The intention of the parties in respect to the width of the right of way does not appear on the face of the writing, and it was hence competent to remove the ambiguity by admitting parol evidence of their contemporaneous acts and negotiations, so as to apply the contract to the subject-matter, and ascertain their intention as regards the particular right of way mentioned. This was not in violation of the well settled rule which forbids that a plain and unambiguous contract be varied, added to or contradicted by parol. Singer Manf’g Co. v. Forsyth,. 108 Ind. 334, and cases cited.

The right of way having been granted without fixed or •defined limits, there was no other way of arriving at the intention of the parties except to resort to their acts and declarations preliminary to, and while they were engaged in making the actual location of the undefined right-of way.

Thus, in Jennison v.
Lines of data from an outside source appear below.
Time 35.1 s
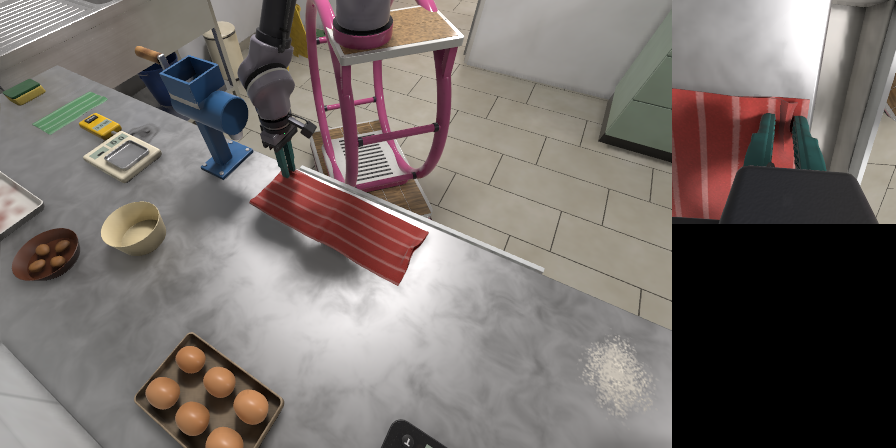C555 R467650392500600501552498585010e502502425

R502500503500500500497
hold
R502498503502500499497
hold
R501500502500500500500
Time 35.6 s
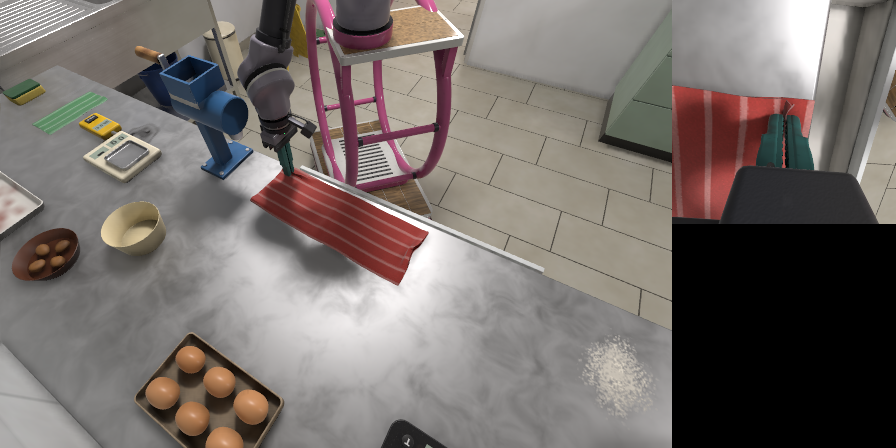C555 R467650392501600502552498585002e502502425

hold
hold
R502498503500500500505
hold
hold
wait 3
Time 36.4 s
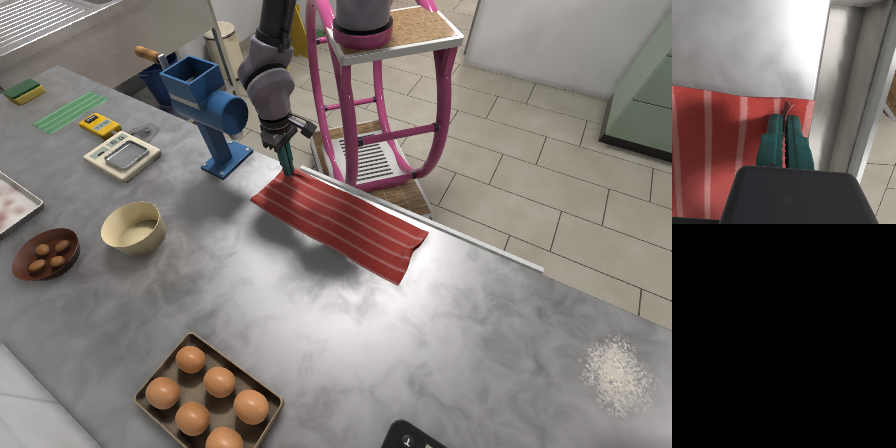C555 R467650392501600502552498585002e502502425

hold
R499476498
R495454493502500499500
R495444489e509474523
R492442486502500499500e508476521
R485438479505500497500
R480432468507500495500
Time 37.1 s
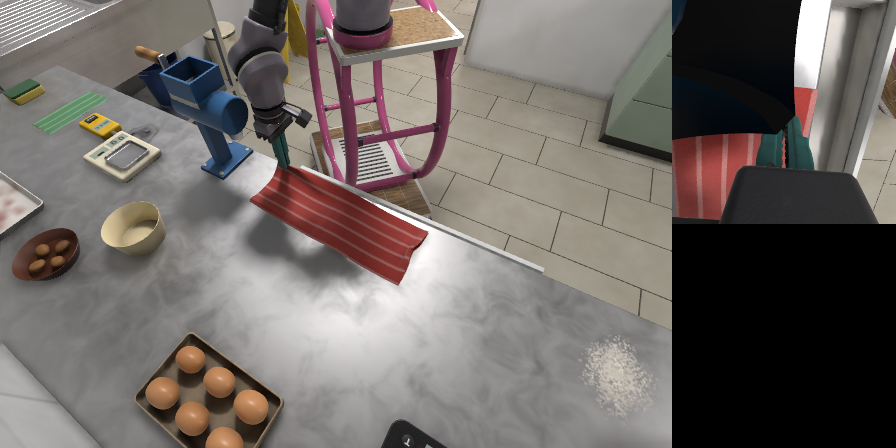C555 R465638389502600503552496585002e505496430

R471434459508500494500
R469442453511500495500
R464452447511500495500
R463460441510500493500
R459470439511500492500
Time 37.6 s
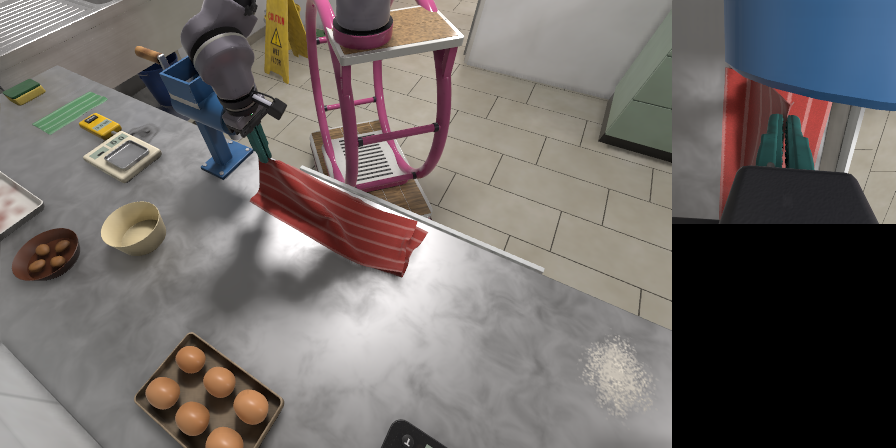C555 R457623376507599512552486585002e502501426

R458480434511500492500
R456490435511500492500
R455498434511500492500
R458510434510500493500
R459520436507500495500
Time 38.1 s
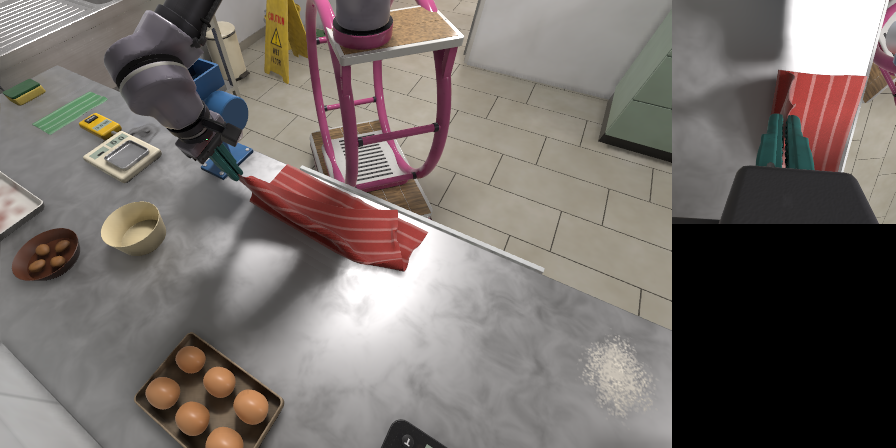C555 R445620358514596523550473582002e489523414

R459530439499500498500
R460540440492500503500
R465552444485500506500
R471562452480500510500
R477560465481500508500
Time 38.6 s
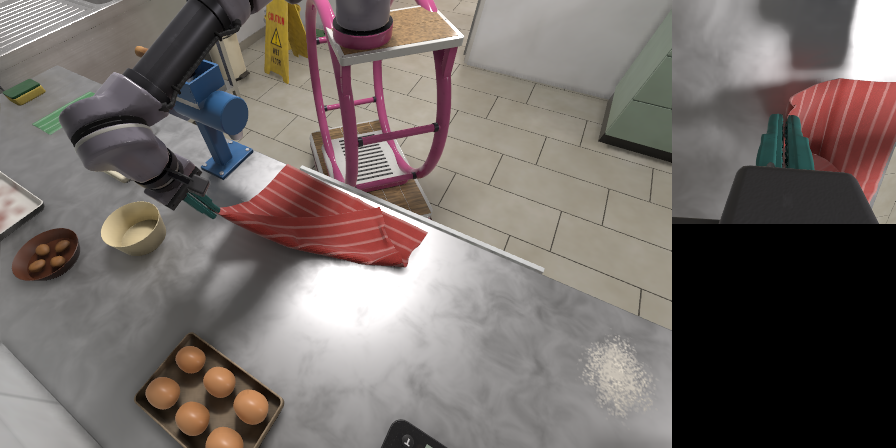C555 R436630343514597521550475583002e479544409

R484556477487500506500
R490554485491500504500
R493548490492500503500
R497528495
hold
Walker, 11 Gray, 423, Bigelow, J., speaking of the principle which rules this case, said: “ Where an easement in land is granted in general terms, without giving definite location and description to it, so that the part of the land over which the right is to be exercised can not be *360definitely ascertained, the grantee does not thereby acquire a right to use the servient estate without limitation as to the place or mode in which the easement is to be enjoyed. "When the right granted has been once exercised in a fixed and defined course, with the full acquiescence and consent of both parties, it can not be changed at the pleasure of the grantee.” “ This rule,” said the same learned judge, “ rests on the principle that where the terms of a grant are general or indefinite, so that its construction is uncertain and ambiguous, the acts of the parties, contemporaneous with the grant, giving a practical construction to it, shall be deemed to be a just exposition of the intent of the parties.” Onthank v. Lake Shore, etc., R. R. Co., 71 N. Y. 194; Wynkoop v. Burger, 12 Johns. 222; Bannon v. Angier, 2 Allen, 128.
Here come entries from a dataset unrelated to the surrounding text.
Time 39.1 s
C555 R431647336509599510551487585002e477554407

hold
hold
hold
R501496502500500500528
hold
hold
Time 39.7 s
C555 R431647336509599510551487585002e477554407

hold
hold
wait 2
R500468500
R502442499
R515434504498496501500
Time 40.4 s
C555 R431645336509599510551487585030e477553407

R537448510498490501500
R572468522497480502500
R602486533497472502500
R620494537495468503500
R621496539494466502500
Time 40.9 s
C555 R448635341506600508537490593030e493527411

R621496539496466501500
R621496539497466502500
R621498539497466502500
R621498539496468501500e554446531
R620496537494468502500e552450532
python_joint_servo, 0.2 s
There would be force in the argument by which counsel seeks to maintain that, in the absence of a defined width, it must be conclusively presumed that a right of way six rods wide was intended, if the statute required that a railroad company should always and in every instance lay out its road the width above specified. A legal presumption would then arise that by the grant of a “right of way” it was intended to grant such a one as the law defined, and the rule would apply which holds that words imported into a contract by law are as unassailable by parol as if they had been written in by the parties. Snow v. Indiana, etc., R. W. Co., 109 Ind. 422 ; Smythe v. Scott, 106 Ind. 245.

But the law does not define what shall constitute a right of way, nor has the phrase “ right of way,” as to its extent, any fixed legal meaning. The width of a right of way for a railroad, like any other easement, is, therefore, a subject of contract, and, when the contract is general or ambiguous, the intention of the parties must be ascertained in the manner already indicated. It was therefore proper to aver and prove the contemporaneous acts and declarations of the parties.

It is claimed that Indianapolis, etc., R. W. Co. v. Rayl, 69 Ind. 424, Prather v. Western Union Tel. Co., 89 Ind. 501, *361and Campbell v. Indianapolis, etc., R. R. Co., 110 Ind. 490, support the contention of the appellant in the present case. We entertain a different view of these decisions. They decide, in effect, that where a railroad company enters upon land and takes possession of, and occupies a right of way of the full width authorized by law, or by its charter, no limitation upon its right to do so appearing, it will be conclusively presumed that it appropriated the lands so occupied or taken possession of to the full width allowed by law. This is the correct doctrine, and is in accord with our holding in the present case.

Filed Dec. 15, 1888.

There was no error in admitting evidence to show that the railroad company contracted for and occupied a right of way forty feet in width on either side of the plaintiff’s farm.

The judgment is affirmed, with costs.